Skip to main content

Overview

Hardware Breakpoint SSN extraction is the most advanced resolution technique in SysWhispers4, using CPU debug registers (DR0-DR3) and a Vectored Exception Handler (VEH) to capture syscall numbers without reading potentially-hooked function bytes.
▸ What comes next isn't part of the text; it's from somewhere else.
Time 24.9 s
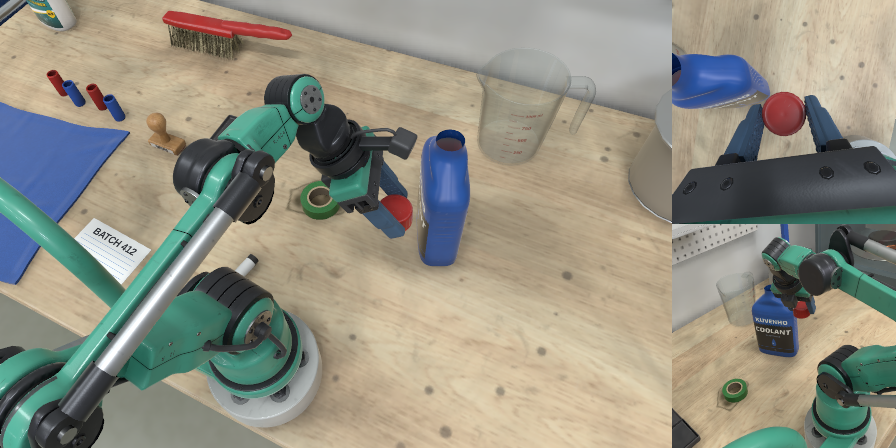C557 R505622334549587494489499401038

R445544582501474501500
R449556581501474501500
This method extracts SSNs at the exact moment they’re loaded into EAX — after mov eax, <SSN> executes but before the syscall instruction.
Complexity: This technique requires understanding of:
  • x86/x64 debug registers (DR0-DR7)
  • Vectored Exception Handling (VEH)
  • CONTEXT manipulation
  • Single-step exceptions
Use RecycledGate or FreshyCalls unless you specifically need runtime SSN capture.
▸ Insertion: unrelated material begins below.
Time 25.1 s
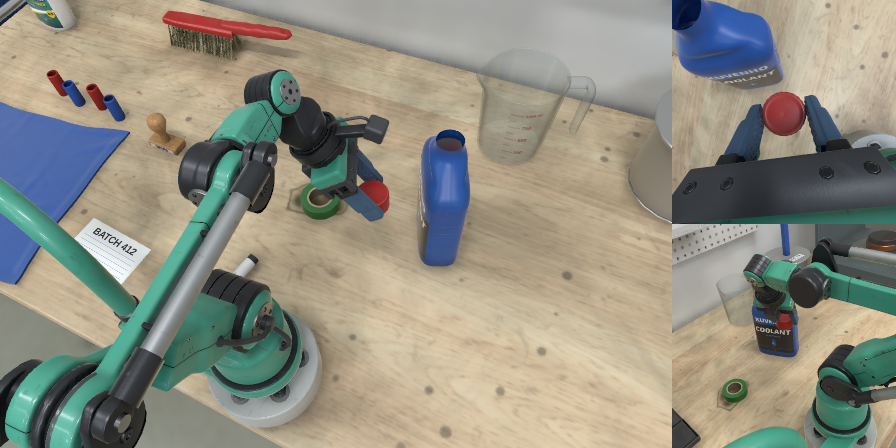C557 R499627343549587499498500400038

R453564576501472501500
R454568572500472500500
The Technique: Breakpoint-on-Syscall

Core Concept

Instead of reading the mov eax, <SSN> opcode, we execute it under a hardware breakpoint and capture the result from the CPU register:
; NT stub (e.g., NtAllocateVirtualMemory):
NtAllocateVirtualMemory:
    4C 8B D1              mov r10, rcx          ; Save arg1
    B8 18 00 00 00        mov eax, 0x18         ; ← We want to capture this value
    0F 05                 syscall               ; ← Set breakpoint HERE
    C3                    ret
Strategy:
  1. Set hardware breakpoint (DR0) at the syscall instruction address
  2. Call into the NT stub
  3. When execution hits the breakpoint, our VEH handler fires
  4. Read EAX from the exception context — it contains the SSN
  5. Clear the breakpoint and skip the syscall to avoid actual kernel entry

CPU Debug Registers

Register Layout (x64)

RegisterPurposeSizeUsage
DR0-DR3Breakpoint addresses64-bitHold linear addresses to break on
DR4-DR5ReservedAliased to DR6/DR7 on old CPUs
DR6Debug status64-bitFlags indicating which breakpoint fired
DR7Debug control64-bitEnable/disable DR0-DR3, set conditions

DR7 Control Register

DR7 bit layout (simplified):
Bit  0:     L0 — DR0 local enable (current task)
Bit  1:     G0 — DR0 global enable (all tasks)
Bit  2-3:   L1/G1 (DR1)
Bit  4-5:   L2/G2 (DR2)
Bit  6-7:   L3/G3 (DR3)
Bit 16-17:  R/W0 — DR0 condition (00=exec, 01=write, 11=read/write)
Bit 18-19:  LEN0 — DR0 length (00=1 byte, 01=2 bytes, 11=4/8 bytes)
Bit 20-31:  Similar for DR1-DR3

Setting an Execution Breakpoint

// Set DR0 to break on execution at 'address'
CONTEXT ctx;
ctx.ContextFlags = CONTEXT_DEBUG_REGISTERS;
GetThreadContext(GetCurrentThread(), &ctx);

ctx.Dr0 = (DWORD64)address;        // Breakpoint address
ctx.Dr6 = 0;                       // Clear status
ctx.Dr7 = (1 << 0);                // Enable DR0 local
ctx.Dr7 |= (0 << 16);              // R/W0 = 00 (execute)
ctx.Dr7 |= (0 << 18);              // LEN0 = 00 (1 byte)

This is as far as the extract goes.